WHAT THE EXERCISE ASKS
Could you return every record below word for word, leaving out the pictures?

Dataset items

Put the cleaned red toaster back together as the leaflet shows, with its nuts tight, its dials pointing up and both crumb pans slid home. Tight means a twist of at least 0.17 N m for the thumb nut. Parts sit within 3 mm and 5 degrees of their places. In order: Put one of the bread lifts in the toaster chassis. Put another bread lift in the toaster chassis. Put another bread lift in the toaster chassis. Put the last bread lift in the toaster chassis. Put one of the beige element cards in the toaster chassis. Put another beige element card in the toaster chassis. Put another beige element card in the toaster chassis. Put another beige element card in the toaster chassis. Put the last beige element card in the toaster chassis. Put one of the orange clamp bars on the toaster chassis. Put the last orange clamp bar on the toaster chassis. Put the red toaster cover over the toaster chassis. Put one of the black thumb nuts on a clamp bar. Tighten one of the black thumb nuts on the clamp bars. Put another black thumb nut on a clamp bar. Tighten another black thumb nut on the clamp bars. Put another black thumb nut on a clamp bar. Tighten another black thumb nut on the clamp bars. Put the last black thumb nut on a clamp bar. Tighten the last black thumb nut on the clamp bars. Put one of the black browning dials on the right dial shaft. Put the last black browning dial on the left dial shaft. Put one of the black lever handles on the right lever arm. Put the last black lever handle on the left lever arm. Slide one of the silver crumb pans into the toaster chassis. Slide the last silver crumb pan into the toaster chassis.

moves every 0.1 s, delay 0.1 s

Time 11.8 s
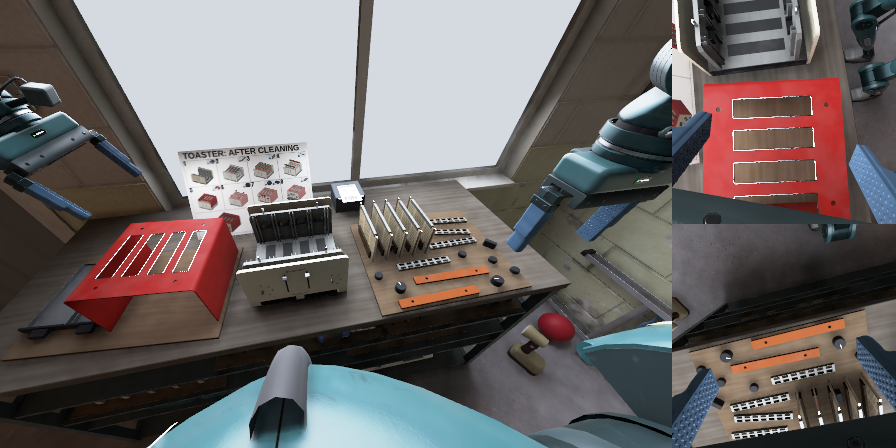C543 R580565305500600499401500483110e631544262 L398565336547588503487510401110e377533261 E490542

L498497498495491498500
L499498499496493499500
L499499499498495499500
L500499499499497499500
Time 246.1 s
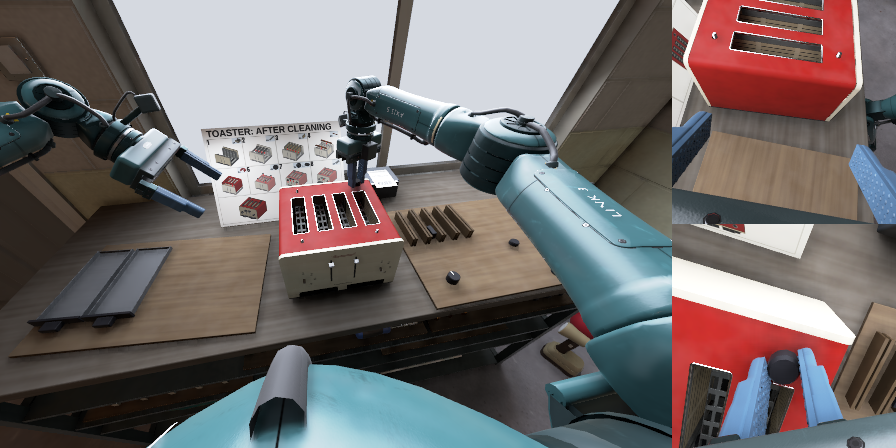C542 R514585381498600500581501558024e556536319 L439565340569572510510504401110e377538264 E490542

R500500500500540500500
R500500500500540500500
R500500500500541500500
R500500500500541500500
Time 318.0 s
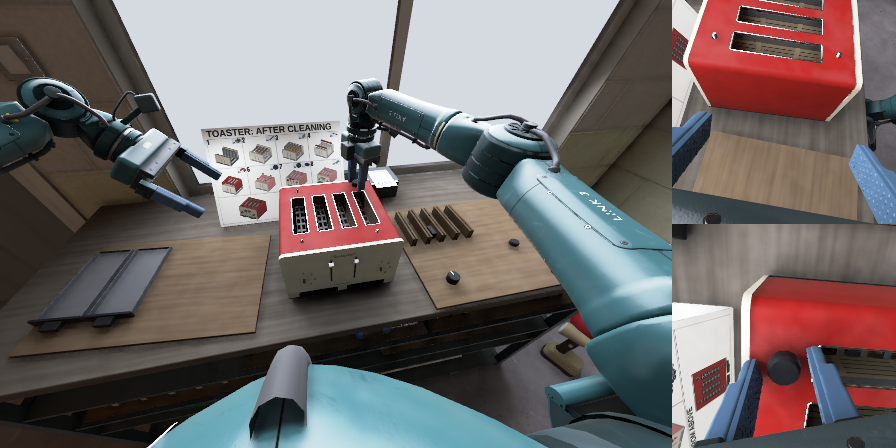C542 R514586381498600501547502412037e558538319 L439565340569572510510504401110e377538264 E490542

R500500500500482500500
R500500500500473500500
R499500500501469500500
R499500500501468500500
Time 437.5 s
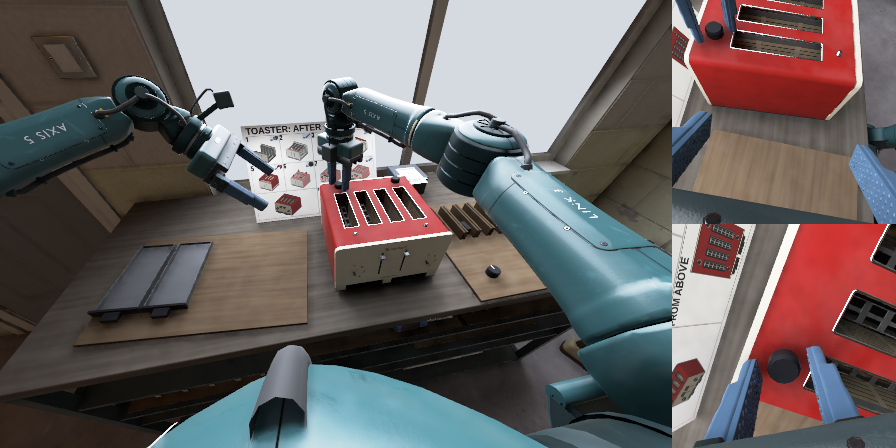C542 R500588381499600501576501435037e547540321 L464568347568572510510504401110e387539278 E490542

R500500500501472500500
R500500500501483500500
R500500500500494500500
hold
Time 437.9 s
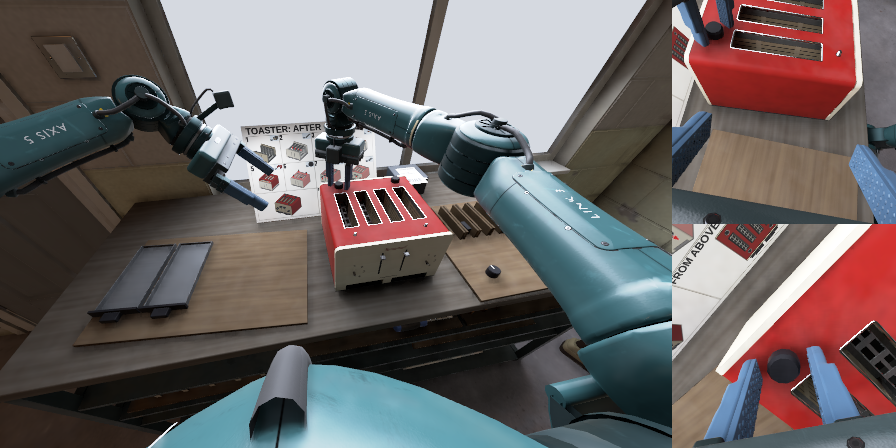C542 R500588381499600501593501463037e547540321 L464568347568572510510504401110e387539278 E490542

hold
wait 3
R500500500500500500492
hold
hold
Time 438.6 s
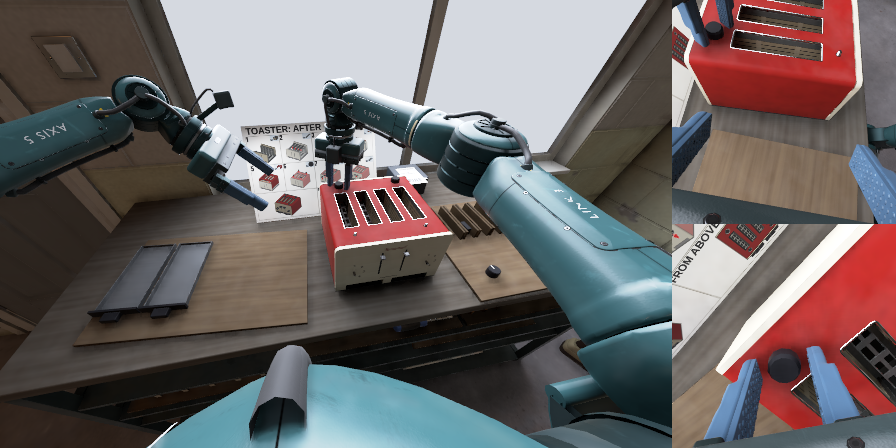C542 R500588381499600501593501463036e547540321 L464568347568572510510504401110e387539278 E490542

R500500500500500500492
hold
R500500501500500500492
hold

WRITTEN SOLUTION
Put the cleaned red toaster back together as the leaflet shows, with its nuts tight, its dials pointing up and both crumb pans slid home. Tight means a twist of at least 0.17 N m for the thumb nut. Parts sit within 3 mm and 5 degrees of their places. In order: Put one of the bread lifts in the toaster chassis. Put another bread lift in the toaster chassis. Put another bread lift in the toaster chassis. Put the last bread lift in the toaster chassis. Put one of the beige element cards in the toaster chassis. Put another beige element card in the toaster chassis. Put another beige element card in the toaster chassis. Put another beige element card in the toaster chassis. Put the last beige element card in the toaster chassis. Put one of the orange clamp bars on the toaster chassis. Put the last orange clamp bar on the toaster chassis. Put the red toaster cover over the toaster chassis. Put one of the black thumb nuts on a clamp bar. Tighten one of the black thumb nuts on the clamp bars. Put another black thumb nut on a clamp bar. Tighten another black thumb nut on the clamp bars. Put another black thumb nut on a clamp bar. Tighten another black thumb nut on the clamp bars. Put the last black thumb nut on a clamp bar. Tighten the last black thumb nut on the clamp bars. Put one of the black browning dials on the right dial shaft. Put the last black browning dial on the left dial shaft. Put one of the black lever handles on the right lever arm. Put the last black lever handle on the left lever arm. Slide one of the silver crumb pans into the toaster chassis. Slide the last silver crumb pan into the toaster chassis.

moves every 0.1 s, delay 0.1 s

Time 11.8 s
C543 R580565305500600499401500483110e631544262 L398565336547588503487510401110e377533261 E490542

L498497498495491498500
L499498499496493499500
L499499499498495499500
L500499499499497499500
Time 246.1 s
C542 R514585381498600500581501558024e556536319 L439565340569572510510504401110e377538264 E490542

R500500500500540500500
R500500500500540500500
R500500500500541500500
R500500500500541500500
Time 318.0 s
C542 R514586381498600501547502412037e558538319 L439565340569572510510504401110e377538264 E490542

R500500500500482500500
R500500500500473500500
R499500500501469500500
R499500500501468500500
Time 437.5 s
C542 R500588381499600501576501435037e547540321 L464568347568572510510504401110e387539278 E490542

R500500500501472500500
R500500500501483500500
R500500500500494500500
hold
Time 437.9 s
C542 R500588381499600501593501463037e547540321 L464568347568572510510504401110e387539278 E490542

hold
wait 3
R500500500500500500492
hold
hold
Time 438.6 s
C542 R500588381499600501593501463036e547540321 L464568347568572510510504401110e387539278 E490542

R500500500500500500492
hold
R500500501500500500492
hold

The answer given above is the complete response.